L’épidémie d’Ebola, d’Ebola, en atteignant Goma, a été qualifiée d’ « urgence sanitaire de portée internationale ». Cela signifie-t-il qu’elle atteint un nouveau stade et vous-même, en vous installant dans la capitale du Nord Kivu, avez-vous repris le contrôle du fléau ?
Le contrôle, c’est trop dire. Mais il est un fait que nous avons identifié les membres de la famille de l’orpailleur qui était venu du Nord Kivu, (Mongwalu,province d’Ituri). Sa femme et son fils, qui avaient été contaminés, ont été hospitalisés à Goma, traités et aujourd’hui leur état s’améliore, d’ici quatre jours ils pourraient sortir guéris. L’épidémie ne s’est pas étendue, mais il nous faudra attendre un total de 21 jours pour avoir toutes nos garanties à ce sujet.

L’arrivée d’Ebola à Goma a inquiété les pays voisins, le Rwanda et l’Ouganda. Avez-vous pris des mesures communes ?

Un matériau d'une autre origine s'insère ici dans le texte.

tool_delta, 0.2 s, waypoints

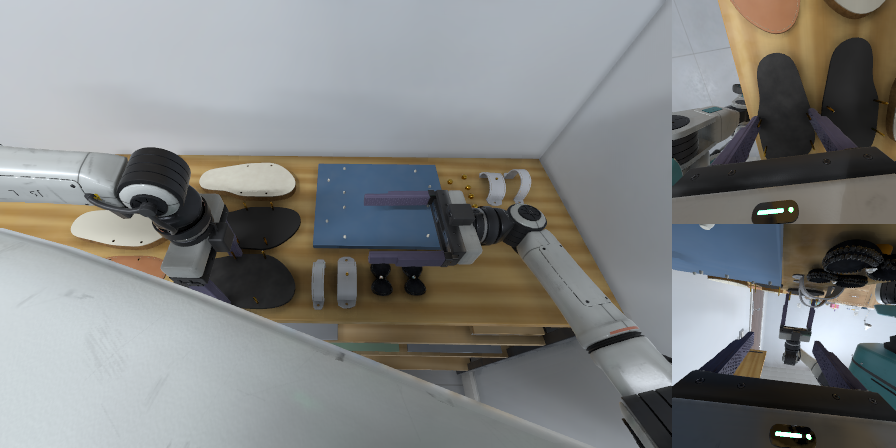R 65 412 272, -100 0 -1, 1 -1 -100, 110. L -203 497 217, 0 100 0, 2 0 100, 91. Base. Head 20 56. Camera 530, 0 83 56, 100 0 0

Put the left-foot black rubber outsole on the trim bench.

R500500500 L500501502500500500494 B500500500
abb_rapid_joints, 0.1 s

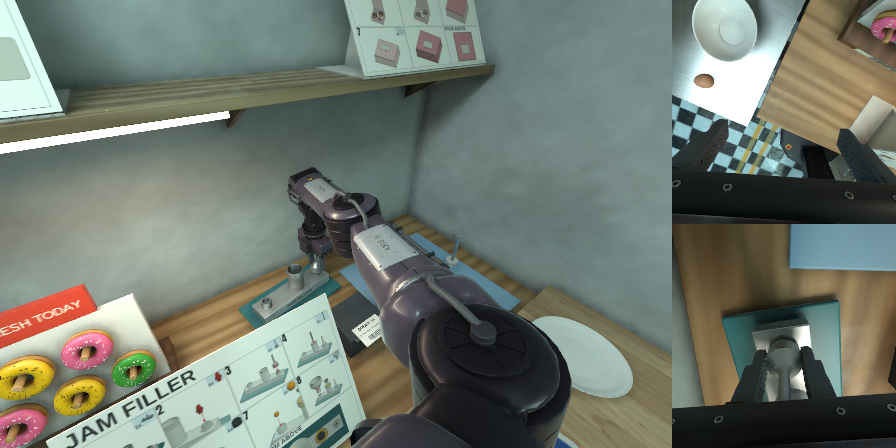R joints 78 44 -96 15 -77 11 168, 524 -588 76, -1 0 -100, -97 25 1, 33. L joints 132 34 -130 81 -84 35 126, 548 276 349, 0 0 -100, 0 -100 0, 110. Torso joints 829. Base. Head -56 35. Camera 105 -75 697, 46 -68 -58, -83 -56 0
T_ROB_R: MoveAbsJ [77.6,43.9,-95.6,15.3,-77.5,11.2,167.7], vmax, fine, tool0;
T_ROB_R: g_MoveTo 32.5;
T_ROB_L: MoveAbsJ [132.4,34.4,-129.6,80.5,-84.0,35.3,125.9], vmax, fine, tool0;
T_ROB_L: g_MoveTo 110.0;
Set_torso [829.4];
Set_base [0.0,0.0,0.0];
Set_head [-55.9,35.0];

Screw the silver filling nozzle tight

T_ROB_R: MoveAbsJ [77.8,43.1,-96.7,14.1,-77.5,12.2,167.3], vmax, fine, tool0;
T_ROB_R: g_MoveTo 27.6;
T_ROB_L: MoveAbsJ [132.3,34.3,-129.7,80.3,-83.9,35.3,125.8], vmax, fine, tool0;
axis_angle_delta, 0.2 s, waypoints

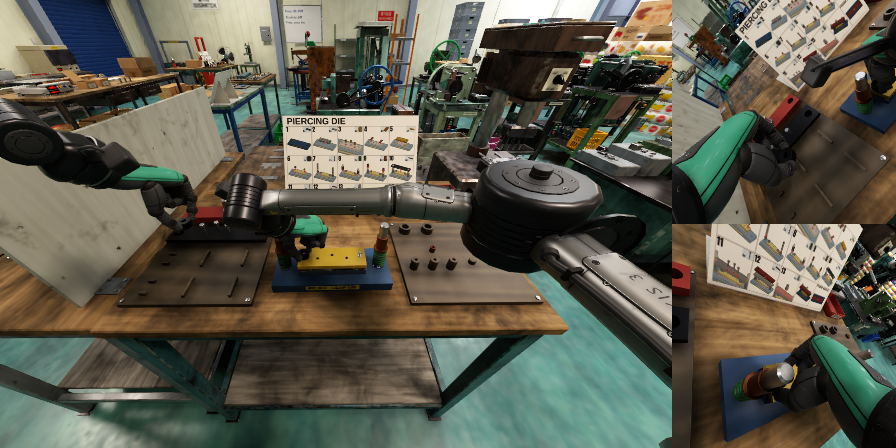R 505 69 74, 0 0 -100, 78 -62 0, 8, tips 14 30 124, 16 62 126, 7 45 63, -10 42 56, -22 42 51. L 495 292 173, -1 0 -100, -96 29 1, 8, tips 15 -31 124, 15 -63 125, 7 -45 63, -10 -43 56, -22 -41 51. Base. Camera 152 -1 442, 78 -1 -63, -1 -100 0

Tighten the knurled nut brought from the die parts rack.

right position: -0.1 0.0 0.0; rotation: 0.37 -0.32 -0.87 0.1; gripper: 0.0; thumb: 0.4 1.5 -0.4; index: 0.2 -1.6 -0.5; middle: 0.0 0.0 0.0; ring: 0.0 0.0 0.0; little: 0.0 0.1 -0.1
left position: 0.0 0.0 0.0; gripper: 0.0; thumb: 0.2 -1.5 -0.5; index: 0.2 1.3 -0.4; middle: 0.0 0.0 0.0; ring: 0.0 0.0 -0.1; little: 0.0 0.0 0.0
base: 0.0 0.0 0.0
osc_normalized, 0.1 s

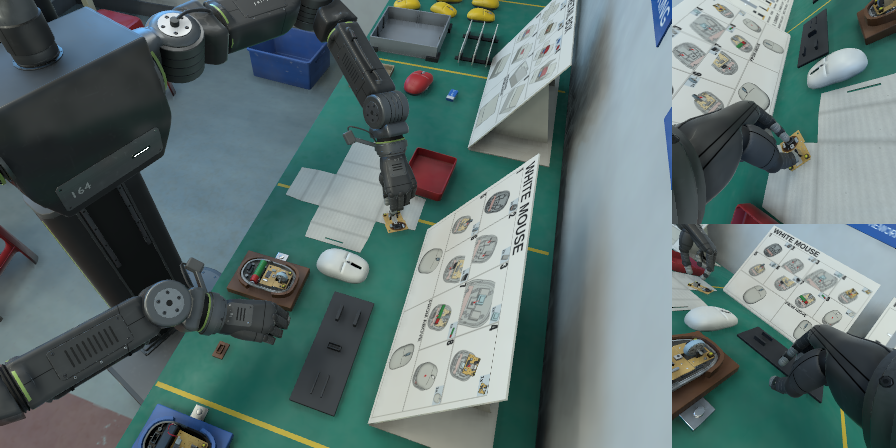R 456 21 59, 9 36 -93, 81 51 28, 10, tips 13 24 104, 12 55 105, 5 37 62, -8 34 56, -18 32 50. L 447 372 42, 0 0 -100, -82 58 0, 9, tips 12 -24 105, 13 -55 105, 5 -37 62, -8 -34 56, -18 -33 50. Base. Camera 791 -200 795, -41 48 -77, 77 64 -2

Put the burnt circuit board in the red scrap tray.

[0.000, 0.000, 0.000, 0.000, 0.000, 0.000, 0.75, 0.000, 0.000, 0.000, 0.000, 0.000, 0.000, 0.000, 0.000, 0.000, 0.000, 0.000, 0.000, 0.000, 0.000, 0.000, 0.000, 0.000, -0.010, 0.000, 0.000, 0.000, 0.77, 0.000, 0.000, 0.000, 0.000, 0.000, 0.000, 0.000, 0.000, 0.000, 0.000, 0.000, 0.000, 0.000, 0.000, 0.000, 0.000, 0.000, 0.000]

Nous avons eu une réunion de concertation avec nos voisins rwandais. S’y trouvaient des experts de haut niveau, mais qui avaient surtout une connaissance théorique de l’épidémie. Ici, au Congo, nous avons des cas bien réels… Ils l’ont reconnu, en disant qu’ils étaient bien préparés à toute éventualité, mais qu’au Congo, nous avions la connaissance pratique, c’est la dixième épidémie Ebola à laquelle nous faisons face. C’est en 1976 que j’ai participé à la première découverte du virus Ebola et les autres épisodes ont suivi.
Je reconnais cependant qu’au Nord-Kivu, la situation est plus complexe que ce que j’ai connu auparavant : l’insécurité est permanente, la population n’a plus confiance en personne. Dans les jours qui viennent, je serai à Beni,Mangina et Mabalako pour me rendre compte personnellement du problème. Il est difficile de surveiller, de se maintenir informé quand la population n’a pas confiance…
Ce déficit de confiance est dû aux conflits armés qui durent depuis trop longtemps, mais aussi aux politiciens locaux qui répandent les rumeurs et attisent la méfiance. C’est précisément pour cela que je vais me rendre à Beni, je compte y parler avec tout le monde, les chefs de communautés, les responsables religieux etc…Le message que je vais tenter de faire passer, c’est qu’il faut que la population s’implique, collabore avec nous dans la lutte contre Ebola. Nous avons besoin de l’engagement de tous.
Au Nord Kivu la situation est bien différente de ce que j’avais connu naguère dans l’Equateur, les gens n’ont pas confiance.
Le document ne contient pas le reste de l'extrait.